Confronté à une crise durable dans le secteur du bâtiment, Legrand, basé à Limoges (Haute-Vienne), a annoncé qu’il allait alléger ses coûts par cette réorganisation. Les sites de Pont-en-Royans (Isère), Lagord (Charente-Maritime), Confolens (Charente) et Châlus (Haute-Vienne) seront progressivement fermés, et leurs activités redéployées vers d’autres usines du groupe en France. Morgan Malecotte, directeur de Legrand France, a expliqué que l’entreprise regroupera ses petits sites pour créer des « centres de compétences » afin de maintenir sa compétitivité et son engagement envers le « fabriqué en France ».
Legrand investira 20 millions d’euros pour accueillir les activités des sites fermés et 60 millions d’euros dans la transition numérique et énergétique. À l’horizon 2028, Legrand disposera de 14 sites en France, contre 20 actuellement, représentant 10% de son chiffre d’affaires et 30% de ses fonctions de recherche et développement.
Les sites qui accueilleront les activités des sites fermés incluent Magré (Haute-Vienne), Sitel (Haute-Vienne), et Sillé-le-Guillaume (Sarthe).
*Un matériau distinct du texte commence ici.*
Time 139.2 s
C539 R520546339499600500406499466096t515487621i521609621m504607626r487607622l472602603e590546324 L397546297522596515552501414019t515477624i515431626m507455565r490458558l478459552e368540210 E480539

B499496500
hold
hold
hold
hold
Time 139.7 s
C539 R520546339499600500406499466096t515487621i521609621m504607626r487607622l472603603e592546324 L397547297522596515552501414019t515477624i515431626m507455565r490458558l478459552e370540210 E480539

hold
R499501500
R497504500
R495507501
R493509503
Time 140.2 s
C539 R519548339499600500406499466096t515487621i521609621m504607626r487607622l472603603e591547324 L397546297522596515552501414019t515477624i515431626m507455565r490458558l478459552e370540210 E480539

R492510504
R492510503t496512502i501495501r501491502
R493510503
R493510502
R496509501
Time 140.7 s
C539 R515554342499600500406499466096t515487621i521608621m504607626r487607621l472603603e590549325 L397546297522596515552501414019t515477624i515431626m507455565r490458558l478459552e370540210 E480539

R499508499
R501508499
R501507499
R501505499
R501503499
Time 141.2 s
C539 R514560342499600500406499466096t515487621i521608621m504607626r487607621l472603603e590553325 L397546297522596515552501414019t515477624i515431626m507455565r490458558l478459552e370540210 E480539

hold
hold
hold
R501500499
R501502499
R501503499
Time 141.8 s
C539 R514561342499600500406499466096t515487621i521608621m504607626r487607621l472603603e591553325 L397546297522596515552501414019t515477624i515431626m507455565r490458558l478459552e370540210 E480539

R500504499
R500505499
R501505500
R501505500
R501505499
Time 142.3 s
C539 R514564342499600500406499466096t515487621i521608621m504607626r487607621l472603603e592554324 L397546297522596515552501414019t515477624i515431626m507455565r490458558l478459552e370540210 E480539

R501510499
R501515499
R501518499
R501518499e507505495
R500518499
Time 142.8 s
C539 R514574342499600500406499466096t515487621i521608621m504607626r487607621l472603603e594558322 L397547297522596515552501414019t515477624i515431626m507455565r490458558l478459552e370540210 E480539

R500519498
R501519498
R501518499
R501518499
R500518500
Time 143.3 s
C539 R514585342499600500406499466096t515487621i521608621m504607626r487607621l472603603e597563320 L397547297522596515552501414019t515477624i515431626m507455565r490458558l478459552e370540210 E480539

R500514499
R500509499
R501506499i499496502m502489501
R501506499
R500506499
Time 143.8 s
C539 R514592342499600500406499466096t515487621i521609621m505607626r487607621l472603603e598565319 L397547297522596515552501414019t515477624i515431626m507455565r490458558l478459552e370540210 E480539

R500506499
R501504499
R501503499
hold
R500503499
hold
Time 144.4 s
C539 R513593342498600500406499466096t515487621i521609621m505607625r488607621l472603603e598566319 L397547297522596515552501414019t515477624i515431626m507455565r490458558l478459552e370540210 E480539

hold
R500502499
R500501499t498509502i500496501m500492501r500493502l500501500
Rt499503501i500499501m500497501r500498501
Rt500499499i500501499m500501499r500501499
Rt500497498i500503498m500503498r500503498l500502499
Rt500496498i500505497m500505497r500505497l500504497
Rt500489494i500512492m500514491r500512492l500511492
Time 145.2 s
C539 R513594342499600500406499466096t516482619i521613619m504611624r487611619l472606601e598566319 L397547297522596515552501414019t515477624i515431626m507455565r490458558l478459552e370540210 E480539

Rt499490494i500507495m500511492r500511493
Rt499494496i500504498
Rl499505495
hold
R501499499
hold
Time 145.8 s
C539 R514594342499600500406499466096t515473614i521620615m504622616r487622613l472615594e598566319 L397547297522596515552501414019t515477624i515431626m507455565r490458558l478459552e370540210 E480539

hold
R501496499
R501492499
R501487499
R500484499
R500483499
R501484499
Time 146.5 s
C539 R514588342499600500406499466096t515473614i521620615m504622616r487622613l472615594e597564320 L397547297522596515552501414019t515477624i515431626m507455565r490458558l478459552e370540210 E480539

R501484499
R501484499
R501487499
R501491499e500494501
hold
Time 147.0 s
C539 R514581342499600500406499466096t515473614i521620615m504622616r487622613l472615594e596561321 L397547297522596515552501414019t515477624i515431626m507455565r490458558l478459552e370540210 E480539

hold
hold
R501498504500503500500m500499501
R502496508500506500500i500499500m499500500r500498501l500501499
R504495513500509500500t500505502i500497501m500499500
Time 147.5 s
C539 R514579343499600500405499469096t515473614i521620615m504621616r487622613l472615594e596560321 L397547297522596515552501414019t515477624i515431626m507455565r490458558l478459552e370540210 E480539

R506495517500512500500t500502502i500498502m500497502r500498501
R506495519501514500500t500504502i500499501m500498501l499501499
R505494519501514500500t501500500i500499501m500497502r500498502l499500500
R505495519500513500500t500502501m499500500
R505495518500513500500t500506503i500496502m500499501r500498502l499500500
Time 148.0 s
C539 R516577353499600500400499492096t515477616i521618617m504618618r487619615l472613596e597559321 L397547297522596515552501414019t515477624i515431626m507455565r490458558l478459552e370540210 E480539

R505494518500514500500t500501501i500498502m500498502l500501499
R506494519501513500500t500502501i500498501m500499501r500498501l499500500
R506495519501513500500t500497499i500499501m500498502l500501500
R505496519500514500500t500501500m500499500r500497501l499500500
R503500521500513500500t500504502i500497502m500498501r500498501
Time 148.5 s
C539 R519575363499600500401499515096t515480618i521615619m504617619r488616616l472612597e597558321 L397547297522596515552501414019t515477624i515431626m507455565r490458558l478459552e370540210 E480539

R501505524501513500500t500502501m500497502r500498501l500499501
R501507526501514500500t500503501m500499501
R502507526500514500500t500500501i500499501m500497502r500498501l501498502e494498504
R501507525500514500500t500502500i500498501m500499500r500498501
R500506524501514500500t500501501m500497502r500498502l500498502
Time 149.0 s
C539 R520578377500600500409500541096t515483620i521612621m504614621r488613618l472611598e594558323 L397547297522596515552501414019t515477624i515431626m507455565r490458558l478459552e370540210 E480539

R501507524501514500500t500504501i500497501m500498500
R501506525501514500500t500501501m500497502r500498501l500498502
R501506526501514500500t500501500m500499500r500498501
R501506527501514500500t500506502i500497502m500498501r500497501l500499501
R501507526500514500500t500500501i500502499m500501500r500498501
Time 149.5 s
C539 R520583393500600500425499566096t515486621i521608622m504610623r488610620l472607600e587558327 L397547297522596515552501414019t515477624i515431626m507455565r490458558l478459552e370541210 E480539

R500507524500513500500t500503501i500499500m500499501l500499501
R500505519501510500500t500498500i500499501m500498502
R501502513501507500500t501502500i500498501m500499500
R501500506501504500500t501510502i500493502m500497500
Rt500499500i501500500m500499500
Toutefois, le plan social pourrait entraîner des licenciements, car « il n’y aura pas de places pour tout le monde », a souligné Michel Robert, délégué syndical central CFDT.
Ce plan répond aux besoins d’investissements de Legrand dans le numérique et les centres de données, alors que le marché de la construction reste en déclin. La concurrence accrue en provenance d’Asie et l’augmentation des coûts obligent le groupe à investir dans des solutions pour la transition énergétique et numérique.
Legrand emploie actuellement 5.000 personnes en France, avec la moitié de sa production exportée vers l’Europe, le Moyen-Orient et l’Afrique. En 2025, l’entreprise a réalisé un bénéfice net de 1,2 milliard d’euros et prévoit une croissance de 10% à 15% de son activité d’ici 2026.
Source : AFP.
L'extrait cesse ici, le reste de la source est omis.